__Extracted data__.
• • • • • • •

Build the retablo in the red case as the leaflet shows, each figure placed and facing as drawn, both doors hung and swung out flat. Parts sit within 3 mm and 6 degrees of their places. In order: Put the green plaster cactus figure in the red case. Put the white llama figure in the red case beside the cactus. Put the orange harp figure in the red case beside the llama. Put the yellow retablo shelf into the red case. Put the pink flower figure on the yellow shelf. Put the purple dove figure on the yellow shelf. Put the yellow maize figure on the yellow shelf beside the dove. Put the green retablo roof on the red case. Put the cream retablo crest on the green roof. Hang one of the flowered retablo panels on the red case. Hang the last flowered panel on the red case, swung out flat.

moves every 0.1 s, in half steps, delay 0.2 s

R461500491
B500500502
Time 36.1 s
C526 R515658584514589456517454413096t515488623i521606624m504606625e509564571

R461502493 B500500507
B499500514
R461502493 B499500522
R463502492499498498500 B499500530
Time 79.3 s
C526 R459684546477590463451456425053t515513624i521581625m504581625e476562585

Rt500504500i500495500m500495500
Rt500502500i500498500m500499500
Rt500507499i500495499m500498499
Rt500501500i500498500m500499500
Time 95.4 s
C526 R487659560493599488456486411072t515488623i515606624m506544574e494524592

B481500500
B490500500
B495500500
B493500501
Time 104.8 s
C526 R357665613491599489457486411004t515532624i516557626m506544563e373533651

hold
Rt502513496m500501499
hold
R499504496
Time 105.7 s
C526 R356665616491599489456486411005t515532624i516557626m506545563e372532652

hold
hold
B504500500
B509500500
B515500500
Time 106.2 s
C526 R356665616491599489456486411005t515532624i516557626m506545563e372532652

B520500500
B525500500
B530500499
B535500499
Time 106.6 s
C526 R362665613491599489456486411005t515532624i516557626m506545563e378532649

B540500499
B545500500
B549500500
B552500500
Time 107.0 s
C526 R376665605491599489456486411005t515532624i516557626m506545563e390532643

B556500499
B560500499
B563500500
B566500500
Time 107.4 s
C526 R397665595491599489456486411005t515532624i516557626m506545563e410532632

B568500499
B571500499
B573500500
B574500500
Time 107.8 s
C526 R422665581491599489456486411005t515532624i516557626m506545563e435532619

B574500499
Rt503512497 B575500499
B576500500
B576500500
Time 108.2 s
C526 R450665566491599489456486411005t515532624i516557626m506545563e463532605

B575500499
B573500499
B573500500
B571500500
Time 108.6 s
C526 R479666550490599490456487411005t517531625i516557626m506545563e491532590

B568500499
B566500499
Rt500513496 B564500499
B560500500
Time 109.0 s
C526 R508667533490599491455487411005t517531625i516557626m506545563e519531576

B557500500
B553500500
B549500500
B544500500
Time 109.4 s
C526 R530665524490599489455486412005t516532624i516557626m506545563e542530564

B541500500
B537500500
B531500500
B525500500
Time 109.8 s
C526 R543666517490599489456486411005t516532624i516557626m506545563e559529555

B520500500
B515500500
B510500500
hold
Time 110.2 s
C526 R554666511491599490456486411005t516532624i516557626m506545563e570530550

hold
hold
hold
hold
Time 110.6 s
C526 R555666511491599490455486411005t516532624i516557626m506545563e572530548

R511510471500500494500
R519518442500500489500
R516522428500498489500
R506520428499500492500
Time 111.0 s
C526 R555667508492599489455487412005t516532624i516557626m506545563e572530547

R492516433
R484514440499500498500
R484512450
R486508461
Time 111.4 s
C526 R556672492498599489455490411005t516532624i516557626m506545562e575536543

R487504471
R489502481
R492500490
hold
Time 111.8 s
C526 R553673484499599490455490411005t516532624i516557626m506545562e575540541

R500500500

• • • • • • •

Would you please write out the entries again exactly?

Build the retablo in the red case as the leaflet shows, each figure placed and facing as drawn, both doors hung and swung out flat. Parts sit within 3 mm and 6 degrees of their places. In order: Put the green plaster cactus figure in the red case. Put the white llama figure in the red case beside the cactus. Put the orange harp figure in the red case beside the llama. Put the yellow retablo shelf into the red case. Put the pink flower figure on the yellow shelf. Put the purple dove figure on the yellow shelf. Put the yellow maize figure on the yellow shelf beside the dove. Put the green retablo roof on the red case. Put the cream retablo crest on the green roof. Hang one of the flowered retablo panels on the red case. Hang the last flowered panel on the red case, swung out flat.

moves every 0.1 s, in half steps, delay 0.2 s

R461500491
B500500502
Time 36.1 s
C526 R515658584514589456517454413096t515488623i521606624m504606625e509564571

R461502493 B500500507
B499500514
R461502493 B499500522
R463502492499498498500 B499500530
Time 79.3 s
C526 R459684546477590463451456425053t515513624i521581625m504581625e476562585

Rt500504500i500495500m500495500
Rt500502500i500498500m500499500
Rt500507499i500495499m500498499
Rt500501500i500498500m500499500
Time 95.4 s
C526 R487659560493599488456486411072t515488623i515606624m506544574e494524592

B481500500
B490500500
B495500500
B493500501
Time 104.8 s
C526 R357665613491599489457486411004t515532624i516557626m506544563e373533651

hold
Rt502513496m500501499
hold
R499504496
Time 105.7 s
C526 R356665616491599489456486411005t515532624i516557626m506545563e372532652

hold
hold
B504500500
B509500500
B515500500
Time 106.2 s
C526 R356665616491599489456486411005t515532624i516557626m506545563e372532652

B520500500
B525500500
B530500499
B535500499
Time 106.6 s
C526 R362665613491599489456486411005t515532624i516557626m506545563e378532649

B540500499
B545500500
B549500500
B552500500
Time 107.0 s
C526 R376665605491599489456486411005t515532624i516557626m506545563e390532643

B556500499
B560500499
B563500500
B566500500
Time 107.4 s
C526 R397665595491599489456486411005t515532624i516557626m506545563e410532632

B568500499
B571500499
B573500500
B574500500
Time 107.8 s
C526 R422665581491599489456486411005t515532624i516557626m506545563e435532619

B574500499
Rt503512497 B575500499
B576500500
B576500500
Time 108.2 s
C526 R450665566491599489456486411005t515532624i516557626m506545563e463532605

B575500499
B573500499
B573500500
B571500500
Time 108.6 s
C526 R479666550490599490456487411005t517531625i516557626m506545563e491532590

B568500499
B566500499
Rt500513496 B564500499
B560500500
Time 109.0 s
C526 R508667533490599491455487411005t517531625i516557626m506545563e519531576

B557500500
B553500500
B549500500
B544500500
Time 109.4 s
C526 R530665524490599489455486412005t516532624i516557626m506545563e542530564

B541500500
B537500500
B531500500
B525500500
Time 109.8 s
C526 R543666517490599489456486411005t516532624i516557626m506545563e559529555

B520500500
B515500500
B510500500
hold
Time 110.2 s
C526 R554666511491599490456486411005t516532624i516557626m506545563e570530550

hold
hold
hold
hold
Time 110.6 s
C526 R555666511491599490455486411005t516532624i516557626m506545563e572530548

R511510471500500494500
R519518442500500489500
R516522428500498489500
R506520428499500492500
Time 111.0 s
C526 R555667508492599489455487412005t516532624i516557626m506545563e572530547

R492516433
R484514440499500498500
R484512450
R486508461
Time 111.4 s
C526 R556672492498599489455490411005t516532624i516557626m506545562e575536543

R487504471
R489502481
R492500490
hold
Time 111.8 s
C526 R553673484499599490455490411005t516532624i516557626m506545562e575540541

R500500500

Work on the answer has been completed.